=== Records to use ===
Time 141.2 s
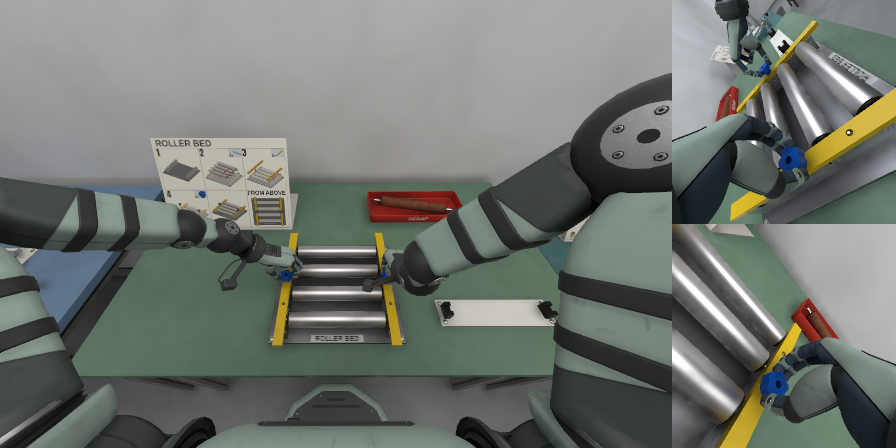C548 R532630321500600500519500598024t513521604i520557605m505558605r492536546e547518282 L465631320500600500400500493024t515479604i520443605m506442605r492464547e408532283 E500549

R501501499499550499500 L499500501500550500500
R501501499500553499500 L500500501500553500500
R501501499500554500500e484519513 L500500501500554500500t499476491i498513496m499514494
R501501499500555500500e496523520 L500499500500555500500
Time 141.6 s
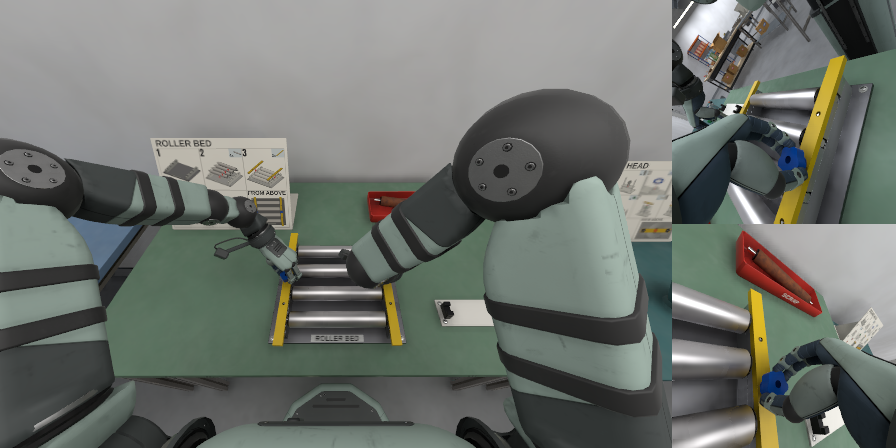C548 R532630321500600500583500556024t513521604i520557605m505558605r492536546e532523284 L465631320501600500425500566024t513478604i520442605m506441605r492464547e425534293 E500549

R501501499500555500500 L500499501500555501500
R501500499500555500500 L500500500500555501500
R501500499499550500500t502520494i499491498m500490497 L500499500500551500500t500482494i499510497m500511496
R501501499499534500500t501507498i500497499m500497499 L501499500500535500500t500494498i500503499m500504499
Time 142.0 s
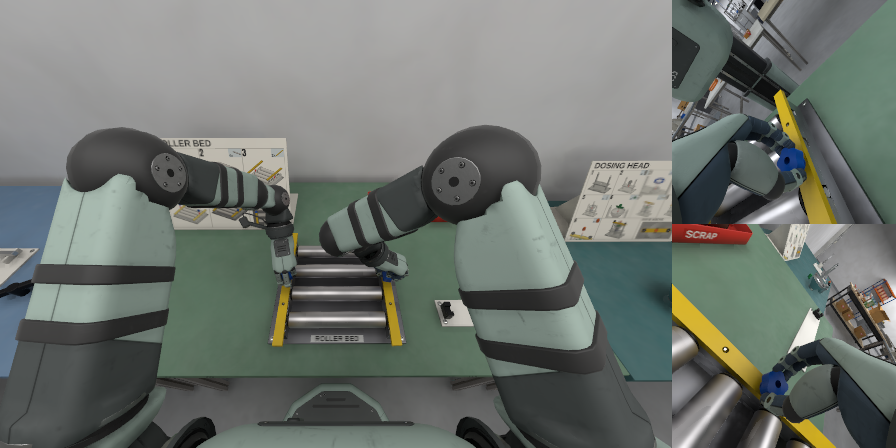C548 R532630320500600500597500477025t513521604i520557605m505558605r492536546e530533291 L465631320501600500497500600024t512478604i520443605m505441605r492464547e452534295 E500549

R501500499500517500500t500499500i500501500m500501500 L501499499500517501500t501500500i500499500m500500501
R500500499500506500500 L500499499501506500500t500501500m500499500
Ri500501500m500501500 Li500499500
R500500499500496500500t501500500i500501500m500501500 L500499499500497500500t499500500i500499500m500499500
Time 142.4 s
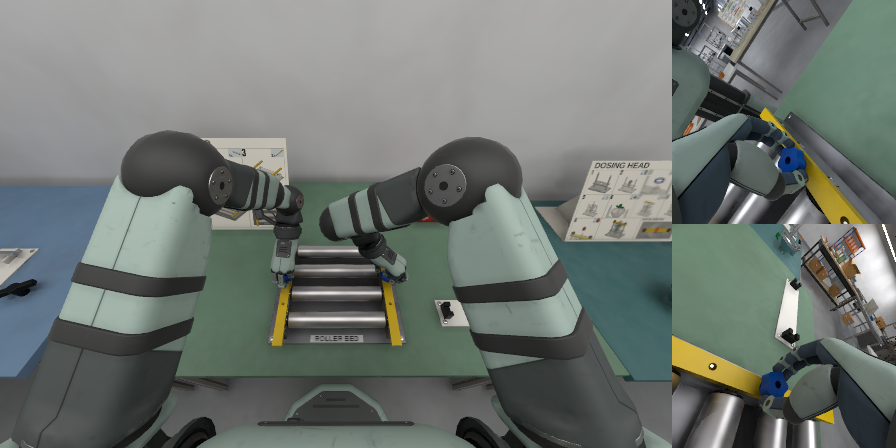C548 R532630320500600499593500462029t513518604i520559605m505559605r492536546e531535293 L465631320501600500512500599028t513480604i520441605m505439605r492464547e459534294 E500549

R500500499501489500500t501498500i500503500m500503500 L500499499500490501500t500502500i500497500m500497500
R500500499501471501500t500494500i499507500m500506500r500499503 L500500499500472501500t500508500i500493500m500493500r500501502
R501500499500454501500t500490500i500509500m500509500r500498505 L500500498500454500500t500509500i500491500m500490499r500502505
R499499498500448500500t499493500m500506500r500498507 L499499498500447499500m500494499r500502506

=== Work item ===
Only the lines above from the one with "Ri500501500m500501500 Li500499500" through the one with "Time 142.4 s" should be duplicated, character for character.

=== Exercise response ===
Ri500501500m500501500 Li500499500
R500500499500496500500t501500500i500501500m500501500 L500499499500497500500t499500500i500499500m500499500
Time 142.4 s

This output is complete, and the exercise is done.